Warren’s health boss retires

Deputy commissioner put it off amid COVID but left post this week

WARREN — After 20 years working with city’s health district, Robert “Bob” Pinti has called it quits.

Pinti, 65, retired as the city’s deputy health commissioner earlier this week, as the state’s COVID-19 pandemic continues.

The Ohio Department of Health just this week ordered that all outdoor amphitheater events should not take place. That change came less than 50 hours before River Rock at the Amp was scheduled to have its first concert of the summer at the Warren Community Amphitheatre.

Pinti stayed to help his successor, John May — formerly the planning and zoning coordinator in the city’s building department — interpret and implement the state’s order.

“No one should have to walk into a job with something like this,” Pinti said. “So I figured I would stay to help in any way I could.”

May shadowed Pinti for about a month, learning his new duties as the deputy health commissioner.

Pinti told city officials in October that he intended to step down. In fact, Pinti originally planned to leave during the early weeks of March, shortly after the city was expected to receive a tour needed to receive its national accreditation.

“I’m proud to say we earned the national accreditation,” Pinti said. “Ohio is the only state in the country to require all its city health departments to earn the accreditation.

“Preparing for it was very laborious,” he said. “I’m proud of the work done by the department.”


Pinti, however, did not get to retire when planned because it was at that time the city identified its first COVID-19 patient. Shortly thereafter, Gov. Mike DeWine began to shut down the state as the coronavirus pandemic grew.

The office, he said, has been consumed with COVID-19 and its aftermath.

“We have not experienced anything like this before,” Pinti said. “We are doing health assessments. It is hoped the information gathered will help to identify sources of infections and slow the spread.”

Warren Health Department has 12 full-time workers and six contract employees, as well as contract tracers hired for COVID-19, so those numbers could fluctuate.

“I think it will be a while before COVID-19 will be in check,” Pinti said. “We are encouraging the usage of masks. Most people do not realize the value of putting masks on. They are protecting others. It is disturbing to me when I go into a store and see people not wearing masks.”

He emphasized the need for people to wear face masks whenever they go outside and are around people.

“Its very important,” he said.


Pinti was hired to be the city’s deputy health commissioner in 2000.

“Doing public health work is different today than when I began,” Pinti said. “There are aspects of public health that did not exist.”

The discussion about racism being a public health crisis is an example.

“That was not on the radar,” Pinti said. “Public health is now involved in everything. When I began, it was making sure people were receiving the appropriate vaccines on time and disease prevention.”

Pinti said the core functions of the office remain the same, but many others have been added.

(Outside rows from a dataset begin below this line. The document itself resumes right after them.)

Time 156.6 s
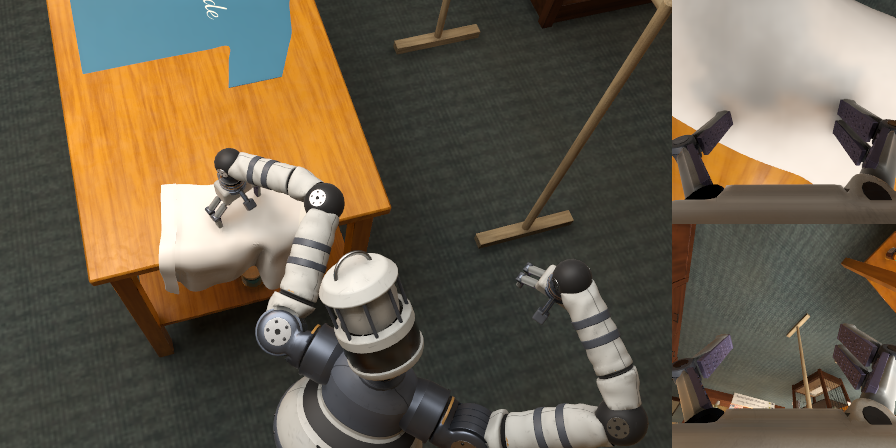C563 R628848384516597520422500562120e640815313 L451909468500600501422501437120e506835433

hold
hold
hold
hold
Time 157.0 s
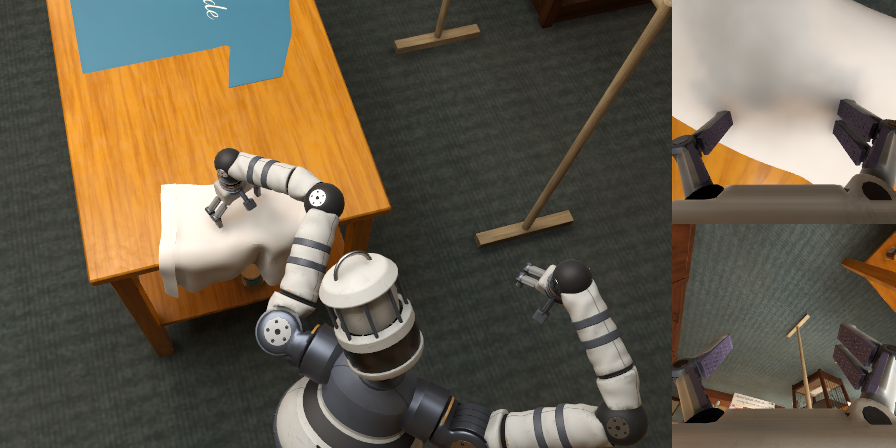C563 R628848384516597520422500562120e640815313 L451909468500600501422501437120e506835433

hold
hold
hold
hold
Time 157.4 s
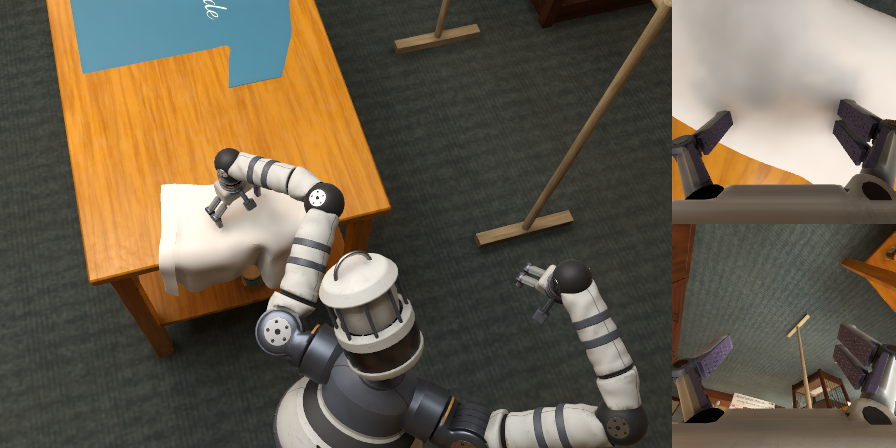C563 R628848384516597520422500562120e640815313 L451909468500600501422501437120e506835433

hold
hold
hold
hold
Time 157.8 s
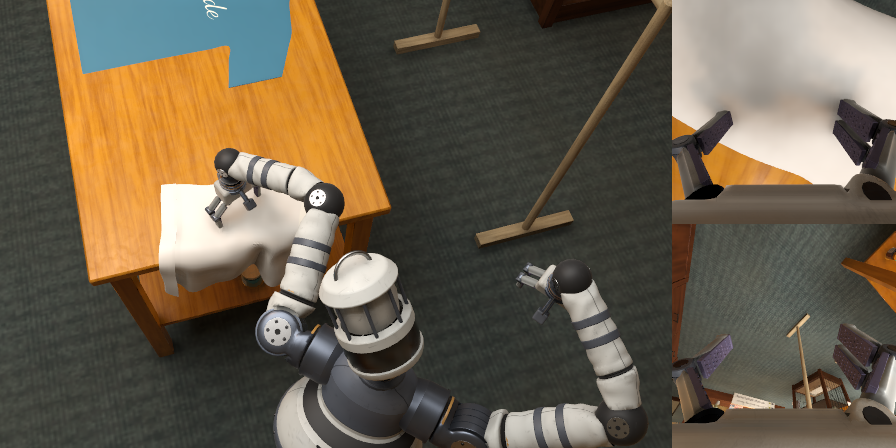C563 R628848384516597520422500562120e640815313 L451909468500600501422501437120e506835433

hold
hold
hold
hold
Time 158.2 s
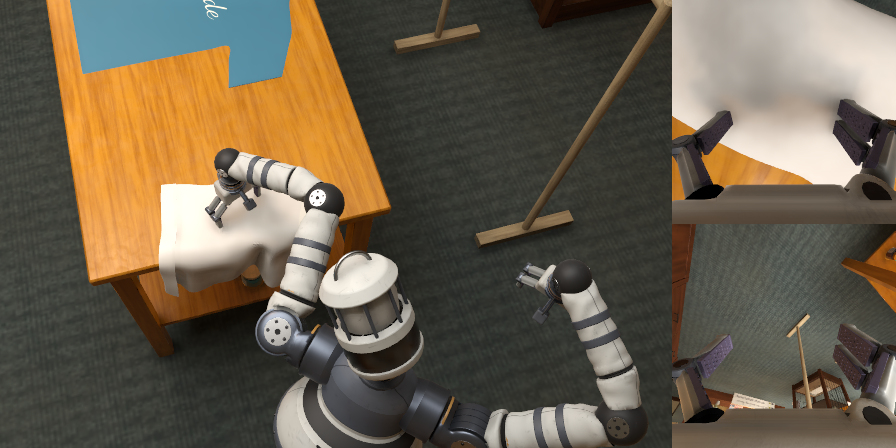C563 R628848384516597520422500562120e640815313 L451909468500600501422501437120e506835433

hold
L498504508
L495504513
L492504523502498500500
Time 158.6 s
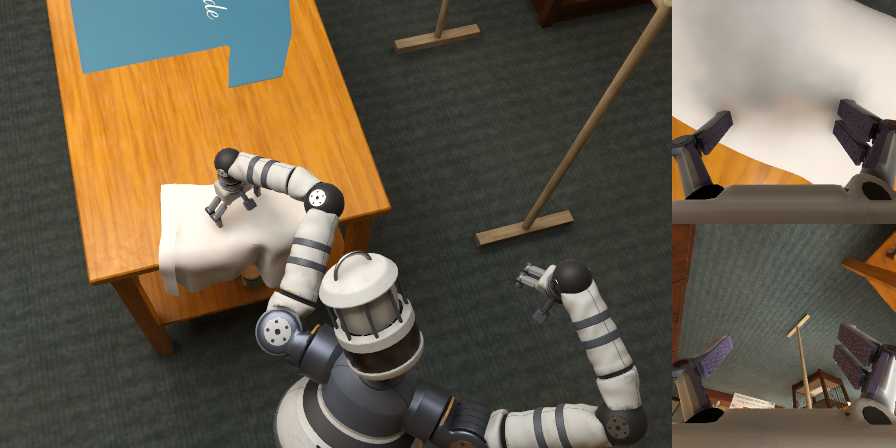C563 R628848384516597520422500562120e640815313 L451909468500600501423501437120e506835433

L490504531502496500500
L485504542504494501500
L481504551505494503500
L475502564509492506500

“The primary function of a health department is to promote good health, disease prevention and to protect the public,” he said. “People — especially council members — think to call us when there are housing code problems and high grass.”

Although he appreciates the funds the department has received over the years, Pinti said the department could use more to address its ever-expanding services.

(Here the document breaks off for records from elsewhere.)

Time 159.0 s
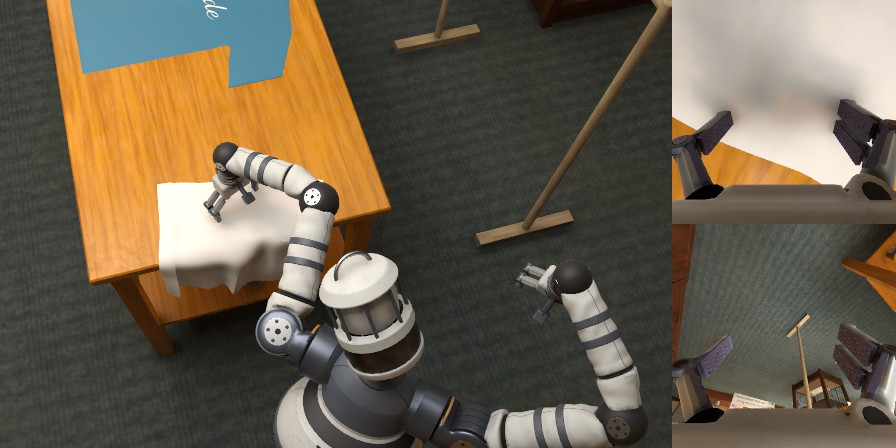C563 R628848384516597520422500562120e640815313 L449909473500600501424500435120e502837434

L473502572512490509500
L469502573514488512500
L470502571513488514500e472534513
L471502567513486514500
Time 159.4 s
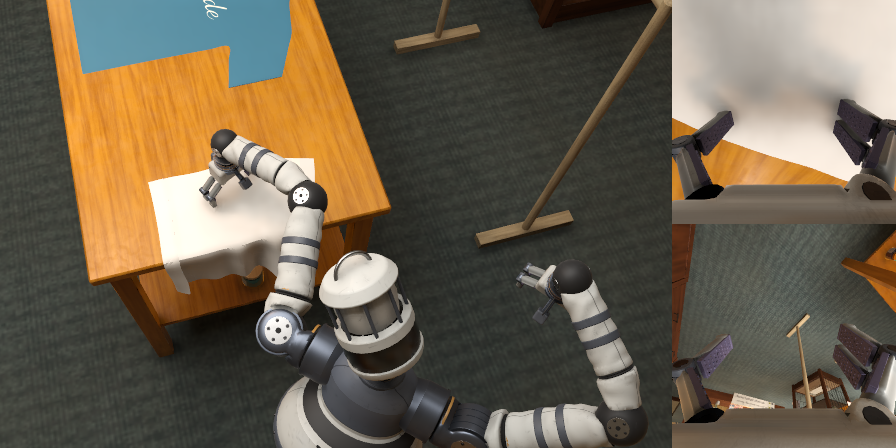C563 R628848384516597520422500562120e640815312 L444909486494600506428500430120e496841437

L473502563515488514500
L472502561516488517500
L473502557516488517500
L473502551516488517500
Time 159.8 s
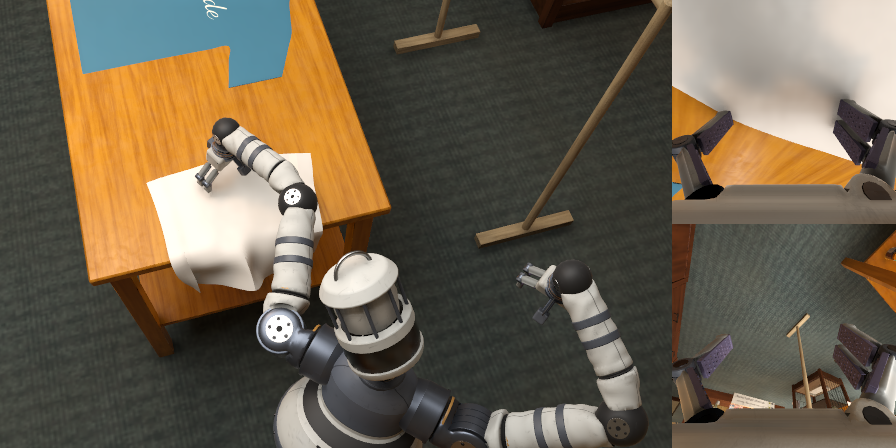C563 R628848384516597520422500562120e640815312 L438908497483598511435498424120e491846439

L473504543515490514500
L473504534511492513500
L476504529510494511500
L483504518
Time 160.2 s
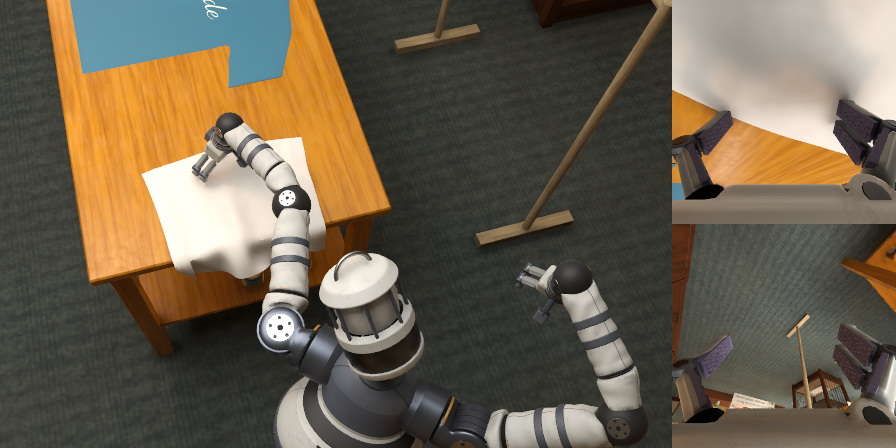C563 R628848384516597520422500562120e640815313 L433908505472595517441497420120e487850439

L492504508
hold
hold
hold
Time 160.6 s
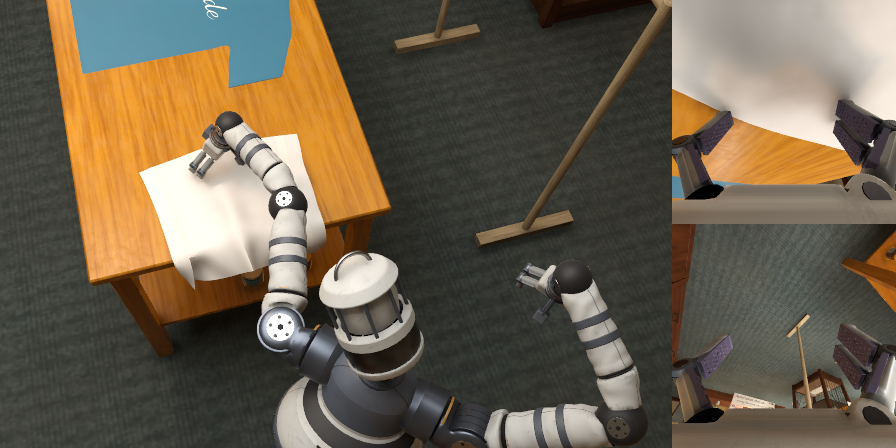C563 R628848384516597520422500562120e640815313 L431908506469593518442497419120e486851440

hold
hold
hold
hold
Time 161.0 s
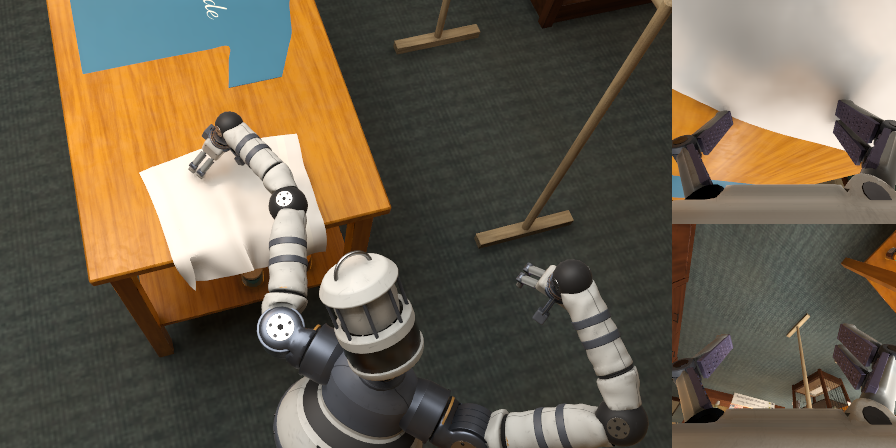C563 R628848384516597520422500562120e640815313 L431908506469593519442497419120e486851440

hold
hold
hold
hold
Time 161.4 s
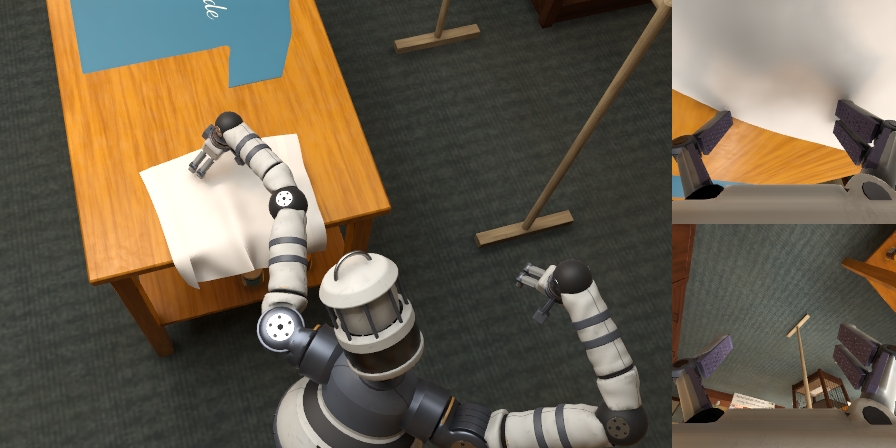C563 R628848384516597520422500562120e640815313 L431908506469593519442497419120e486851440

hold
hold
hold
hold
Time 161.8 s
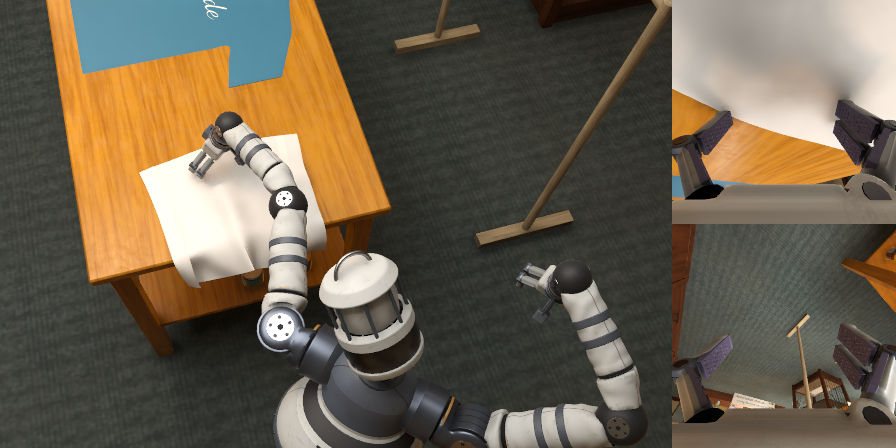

“However, we recognize there are so many issues facing city leaders,” he said. “They are doing what they can with the funds available. All of the mayors and councils I’ve worked with have been supportive of the department.”

As a new retiree, Pinti and his wife, Kathy, are not sure about their immediate plans.

“I would like to say we are going to being doing a lot of traveling,” he said. “But under these conditions, we’re not.”